Joe Paterno: The effigy and the legacy
I've never been quite comfortable with the notion of raising statues in monument to the living. What if Tim Tebow retires from the NFL and takes a job as an assistant coach at Florida State? What will become of the larger-than-life metal version of Nick Saban should Tuscaloosa's generalissimo return to the pros to ply his trade? Right up to their last breathing moments, our idols retain the capacity to disappoint, merely by virtue of being human. When that happens, there's an over-sized hunk of bronze hunching complacently in all its craggy glory, and we idolaters are stuck with it.
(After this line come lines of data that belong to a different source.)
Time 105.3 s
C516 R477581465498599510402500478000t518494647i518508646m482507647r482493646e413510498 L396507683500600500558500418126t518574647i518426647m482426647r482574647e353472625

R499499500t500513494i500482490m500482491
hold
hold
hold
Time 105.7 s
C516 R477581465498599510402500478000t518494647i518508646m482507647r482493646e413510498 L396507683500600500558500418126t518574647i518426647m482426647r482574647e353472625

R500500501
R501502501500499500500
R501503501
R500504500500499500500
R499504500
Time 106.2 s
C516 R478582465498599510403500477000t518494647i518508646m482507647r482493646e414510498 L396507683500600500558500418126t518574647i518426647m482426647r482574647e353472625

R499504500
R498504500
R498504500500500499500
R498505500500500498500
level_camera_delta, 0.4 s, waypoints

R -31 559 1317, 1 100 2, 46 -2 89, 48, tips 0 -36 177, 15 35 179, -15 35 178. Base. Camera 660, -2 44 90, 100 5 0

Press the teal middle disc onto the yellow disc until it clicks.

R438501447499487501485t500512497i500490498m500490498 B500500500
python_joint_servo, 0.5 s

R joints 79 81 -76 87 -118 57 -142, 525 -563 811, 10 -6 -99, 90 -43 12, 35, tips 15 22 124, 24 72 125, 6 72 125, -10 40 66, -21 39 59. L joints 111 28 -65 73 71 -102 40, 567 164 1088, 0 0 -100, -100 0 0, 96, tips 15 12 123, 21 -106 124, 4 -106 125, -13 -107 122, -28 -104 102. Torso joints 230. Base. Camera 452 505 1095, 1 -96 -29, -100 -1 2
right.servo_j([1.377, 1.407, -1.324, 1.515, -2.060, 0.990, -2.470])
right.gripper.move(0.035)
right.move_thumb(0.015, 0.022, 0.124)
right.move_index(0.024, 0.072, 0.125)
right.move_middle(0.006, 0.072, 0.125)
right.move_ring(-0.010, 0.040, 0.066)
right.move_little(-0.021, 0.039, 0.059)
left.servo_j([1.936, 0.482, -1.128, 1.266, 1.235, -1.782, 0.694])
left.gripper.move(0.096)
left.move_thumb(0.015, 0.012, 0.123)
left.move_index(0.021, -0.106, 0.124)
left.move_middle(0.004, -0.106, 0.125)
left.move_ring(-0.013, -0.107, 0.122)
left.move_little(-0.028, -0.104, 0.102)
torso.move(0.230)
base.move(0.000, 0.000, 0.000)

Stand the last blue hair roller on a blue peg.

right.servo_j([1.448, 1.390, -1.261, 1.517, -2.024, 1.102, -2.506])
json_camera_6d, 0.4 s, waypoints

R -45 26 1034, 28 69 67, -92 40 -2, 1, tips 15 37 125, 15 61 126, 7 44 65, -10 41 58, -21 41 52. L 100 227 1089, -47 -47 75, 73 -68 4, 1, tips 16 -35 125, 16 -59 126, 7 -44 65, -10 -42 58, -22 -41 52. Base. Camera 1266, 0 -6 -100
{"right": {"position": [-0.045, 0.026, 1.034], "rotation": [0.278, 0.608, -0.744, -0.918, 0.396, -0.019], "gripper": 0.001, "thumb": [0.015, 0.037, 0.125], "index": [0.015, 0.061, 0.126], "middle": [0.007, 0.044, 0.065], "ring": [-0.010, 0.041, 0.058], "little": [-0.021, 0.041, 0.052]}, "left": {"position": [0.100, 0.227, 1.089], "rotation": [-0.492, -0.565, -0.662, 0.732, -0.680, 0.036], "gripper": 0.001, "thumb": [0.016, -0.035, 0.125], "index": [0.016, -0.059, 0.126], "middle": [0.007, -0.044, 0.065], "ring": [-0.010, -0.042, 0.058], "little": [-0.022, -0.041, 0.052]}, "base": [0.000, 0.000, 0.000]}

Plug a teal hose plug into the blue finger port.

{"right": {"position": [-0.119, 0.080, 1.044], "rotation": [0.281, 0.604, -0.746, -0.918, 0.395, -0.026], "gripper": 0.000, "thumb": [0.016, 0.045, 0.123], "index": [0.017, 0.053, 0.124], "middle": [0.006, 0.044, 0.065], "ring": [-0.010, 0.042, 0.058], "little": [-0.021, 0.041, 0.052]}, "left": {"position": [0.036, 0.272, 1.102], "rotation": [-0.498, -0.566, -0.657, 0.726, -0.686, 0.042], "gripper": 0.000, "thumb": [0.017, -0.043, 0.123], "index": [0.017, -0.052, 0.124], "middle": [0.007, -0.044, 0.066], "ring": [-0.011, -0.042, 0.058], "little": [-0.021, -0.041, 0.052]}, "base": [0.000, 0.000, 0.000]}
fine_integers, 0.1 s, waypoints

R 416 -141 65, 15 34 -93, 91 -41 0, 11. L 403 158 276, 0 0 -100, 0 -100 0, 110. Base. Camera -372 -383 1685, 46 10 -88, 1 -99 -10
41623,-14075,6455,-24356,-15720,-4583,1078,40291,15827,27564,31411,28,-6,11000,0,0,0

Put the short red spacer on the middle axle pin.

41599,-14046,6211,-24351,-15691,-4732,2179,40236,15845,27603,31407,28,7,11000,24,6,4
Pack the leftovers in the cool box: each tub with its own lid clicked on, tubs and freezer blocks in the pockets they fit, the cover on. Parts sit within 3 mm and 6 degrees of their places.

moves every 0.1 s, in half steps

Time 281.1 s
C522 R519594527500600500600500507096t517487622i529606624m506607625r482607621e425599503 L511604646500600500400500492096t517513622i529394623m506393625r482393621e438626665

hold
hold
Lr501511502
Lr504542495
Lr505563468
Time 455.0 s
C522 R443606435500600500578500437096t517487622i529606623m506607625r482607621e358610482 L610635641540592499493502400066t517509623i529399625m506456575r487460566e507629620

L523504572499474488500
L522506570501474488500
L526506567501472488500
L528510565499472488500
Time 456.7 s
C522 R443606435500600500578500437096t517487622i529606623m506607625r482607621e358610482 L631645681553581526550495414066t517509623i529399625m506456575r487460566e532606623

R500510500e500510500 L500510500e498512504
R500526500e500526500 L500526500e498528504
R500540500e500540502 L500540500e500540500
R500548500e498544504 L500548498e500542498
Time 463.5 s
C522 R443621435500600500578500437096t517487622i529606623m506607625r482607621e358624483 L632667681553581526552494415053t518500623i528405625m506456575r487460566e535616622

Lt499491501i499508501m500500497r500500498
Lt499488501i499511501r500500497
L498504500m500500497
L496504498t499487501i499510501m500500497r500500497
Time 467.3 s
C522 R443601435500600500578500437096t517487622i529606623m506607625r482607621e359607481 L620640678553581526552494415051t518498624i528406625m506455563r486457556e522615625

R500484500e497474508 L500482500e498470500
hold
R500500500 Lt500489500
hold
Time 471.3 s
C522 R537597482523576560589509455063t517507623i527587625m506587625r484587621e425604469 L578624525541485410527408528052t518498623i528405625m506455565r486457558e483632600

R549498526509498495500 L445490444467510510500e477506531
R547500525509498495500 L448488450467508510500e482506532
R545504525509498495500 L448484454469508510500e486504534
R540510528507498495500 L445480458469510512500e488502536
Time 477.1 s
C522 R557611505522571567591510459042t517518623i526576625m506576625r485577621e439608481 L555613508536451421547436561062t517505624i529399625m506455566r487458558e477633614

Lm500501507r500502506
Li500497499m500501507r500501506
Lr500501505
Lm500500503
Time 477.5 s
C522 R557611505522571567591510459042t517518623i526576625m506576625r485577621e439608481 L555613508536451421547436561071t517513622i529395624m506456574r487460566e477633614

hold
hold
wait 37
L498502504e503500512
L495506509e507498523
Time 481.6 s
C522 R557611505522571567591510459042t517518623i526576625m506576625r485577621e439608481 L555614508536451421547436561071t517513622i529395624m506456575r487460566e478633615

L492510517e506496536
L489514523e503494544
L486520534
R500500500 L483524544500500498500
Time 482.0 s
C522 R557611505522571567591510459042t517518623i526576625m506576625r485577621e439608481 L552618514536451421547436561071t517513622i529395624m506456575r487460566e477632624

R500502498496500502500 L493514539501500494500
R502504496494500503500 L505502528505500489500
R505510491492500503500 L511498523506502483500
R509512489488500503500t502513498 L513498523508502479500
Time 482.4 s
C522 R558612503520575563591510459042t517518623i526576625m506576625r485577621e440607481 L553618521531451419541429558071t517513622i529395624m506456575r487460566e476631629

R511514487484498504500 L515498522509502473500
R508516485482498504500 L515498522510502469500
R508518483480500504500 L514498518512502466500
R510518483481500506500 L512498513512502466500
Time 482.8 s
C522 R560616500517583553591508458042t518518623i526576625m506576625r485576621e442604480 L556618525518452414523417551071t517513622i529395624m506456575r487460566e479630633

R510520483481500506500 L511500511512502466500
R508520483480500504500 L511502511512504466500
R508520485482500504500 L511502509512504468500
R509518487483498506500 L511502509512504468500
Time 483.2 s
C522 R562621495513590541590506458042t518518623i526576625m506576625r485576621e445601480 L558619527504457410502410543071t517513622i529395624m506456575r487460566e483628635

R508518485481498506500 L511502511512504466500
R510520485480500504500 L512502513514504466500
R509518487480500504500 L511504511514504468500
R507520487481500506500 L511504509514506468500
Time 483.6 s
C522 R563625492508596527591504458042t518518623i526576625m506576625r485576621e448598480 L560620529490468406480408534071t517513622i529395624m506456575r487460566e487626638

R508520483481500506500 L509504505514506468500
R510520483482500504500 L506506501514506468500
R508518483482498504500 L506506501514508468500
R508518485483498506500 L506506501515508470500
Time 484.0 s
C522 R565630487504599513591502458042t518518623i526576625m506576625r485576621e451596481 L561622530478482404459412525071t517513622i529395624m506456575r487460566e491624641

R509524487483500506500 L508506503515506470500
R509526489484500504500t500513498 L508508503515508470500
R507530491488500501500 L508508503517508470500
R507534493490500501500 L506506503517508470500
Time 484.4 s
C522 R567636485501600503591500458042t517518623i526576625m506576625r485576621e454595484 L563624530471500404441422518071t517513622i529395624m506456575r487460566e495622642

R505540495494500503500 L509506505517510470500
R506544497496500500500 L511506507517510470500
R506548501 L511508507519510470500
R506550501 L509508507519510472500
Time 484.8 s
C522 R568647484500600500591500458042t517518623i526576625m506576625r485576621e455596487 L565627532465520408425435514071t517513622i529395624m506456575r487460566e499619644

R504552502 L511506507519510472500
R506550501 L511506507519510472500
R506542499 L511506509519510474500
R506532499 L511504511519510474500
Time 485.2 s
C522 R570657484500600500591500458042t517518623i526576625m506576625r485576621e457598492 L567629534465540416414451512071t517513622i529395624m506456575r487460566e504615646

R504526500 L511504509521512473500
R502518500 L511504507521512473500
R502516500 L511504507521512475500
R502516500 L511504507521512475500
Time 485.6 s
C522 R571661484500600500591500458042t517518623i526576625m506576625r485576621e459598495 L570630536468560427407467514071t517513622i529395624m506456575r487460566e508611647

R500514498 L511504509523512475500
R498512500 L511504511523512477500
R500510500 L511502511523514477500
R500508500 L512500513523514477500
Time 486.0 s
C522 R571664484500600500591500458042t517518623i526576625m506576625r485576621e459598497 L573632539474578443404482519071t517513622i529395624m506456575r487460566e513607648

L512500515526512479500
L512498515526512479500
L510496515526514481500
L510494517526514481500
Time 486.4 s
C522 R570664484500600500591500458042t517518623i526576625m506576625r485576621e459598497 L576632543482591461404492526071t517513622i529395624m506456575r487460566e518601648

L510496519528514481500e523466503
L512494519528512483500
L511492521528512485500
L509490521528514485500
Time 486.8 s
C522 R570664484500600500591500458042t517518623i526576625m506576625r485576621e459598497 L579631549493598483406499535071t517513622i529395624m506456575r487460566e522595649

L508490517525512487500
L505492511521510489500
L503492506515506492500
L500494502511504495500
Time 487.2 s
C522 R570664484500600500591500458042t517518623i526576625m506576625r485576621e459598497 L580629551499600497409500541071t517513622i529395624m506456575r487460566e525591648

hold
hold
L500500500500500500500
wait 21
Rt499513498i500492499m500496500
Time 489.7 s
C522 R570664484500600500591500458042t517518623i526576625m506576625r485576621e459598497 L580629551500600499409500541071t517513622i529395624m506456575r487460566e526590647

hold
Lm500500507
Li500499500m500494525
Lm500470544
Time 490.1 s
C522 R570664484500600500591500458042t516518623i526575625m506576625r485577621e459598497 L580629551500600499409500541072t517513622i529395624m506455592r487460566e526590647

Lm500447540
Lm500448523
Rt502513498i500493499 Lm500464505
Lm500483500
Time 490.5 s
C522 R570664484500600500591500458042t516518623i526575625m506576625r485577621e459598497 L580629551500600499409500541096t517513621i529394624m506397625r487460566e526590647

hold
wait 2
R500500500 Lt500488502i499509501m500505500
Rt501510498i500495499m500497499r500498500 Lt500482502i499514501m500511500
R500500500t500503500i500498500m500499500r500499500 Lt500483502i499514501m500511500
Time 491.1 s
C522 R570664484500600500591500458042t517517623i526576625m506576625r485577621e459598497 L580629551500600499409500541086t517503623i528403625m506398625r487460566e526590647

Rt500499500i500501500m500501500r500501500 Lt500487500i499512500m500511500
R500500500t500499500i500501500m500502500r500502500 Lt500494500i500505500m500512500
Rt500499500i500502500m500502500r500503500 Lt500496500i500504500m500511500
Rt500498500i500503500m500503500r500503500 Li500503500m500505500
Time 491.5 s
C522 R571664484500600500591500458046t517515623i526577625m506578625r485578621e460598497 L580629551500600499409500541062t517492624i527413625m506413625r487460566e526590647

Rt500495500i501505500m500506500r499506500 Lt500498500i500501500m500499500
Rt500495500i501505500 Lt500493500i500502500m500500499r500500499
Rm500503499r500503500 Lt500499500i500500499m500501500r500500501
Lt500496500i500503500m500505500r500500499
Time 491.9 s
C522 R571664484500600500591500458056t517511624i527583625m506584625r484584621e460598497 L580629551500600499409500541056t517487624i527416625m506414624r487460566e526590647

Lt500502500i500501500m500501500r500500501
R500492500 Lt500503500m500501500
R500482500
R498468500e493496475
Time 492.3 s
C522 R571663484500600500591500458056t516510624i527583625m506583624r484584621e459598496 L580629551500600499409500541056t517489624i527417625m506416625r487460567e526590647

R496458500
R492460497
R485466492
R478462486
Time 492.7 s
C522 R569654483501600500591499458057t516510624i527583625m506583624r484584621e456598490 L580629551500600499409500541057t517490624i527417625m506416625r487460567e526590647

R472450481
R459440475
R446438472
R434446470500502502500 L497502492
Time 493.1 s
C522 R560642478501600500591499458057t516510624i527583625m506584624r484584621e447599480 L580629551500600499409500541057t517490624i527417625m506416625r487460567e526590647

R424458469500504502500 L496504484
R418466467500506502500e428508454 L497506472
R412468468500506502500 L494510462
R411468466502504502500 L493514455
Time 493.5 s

That's a touch cynical, but it's my cynicism. I wasn't close to the Penn State football program, but if I'd been covering the team my entire career it still wouldn't be my place to dictate Joe Paterno's place in college football's pantheon. If I'd been on duty this past weekend, I would've churned out a piece that sounded a lot like what Gregg Doyel came up with. It's not up to us to tell you how to feel right now. It's not up to anybody.
Penn State students paid solemn tribute with a candlelight vigil around a statue of their own. Those with a bit more whimsy in their blood raised a statue of another sort. Erect elegant structures of prose, remember the era without any words at all or stumble over the spelling of the word "coach": The church of football's doors are thrown open, and all are welcome here. (The lone exception may be Jerry Sandusky's tacky statement on Paterno's passing, which we deem gross and unnecessary.) Before the break, we rang out the 2011 season by discussing just how inextricably personal fandom can be. Never more so, maybe, than right now.
Among the national voices trying to make sense of a tangly affair: Sally Jenkins of the Washington Post, who conducted Paterno's final and unsatisfying interview; SI's own Stewart Mandel, who examined "the sadness and the self-wrought tragedy of Paterno's final days;" and SB Nation's Bomani Jones, who spoke at length to former Nittany Lion LaVar Arrington.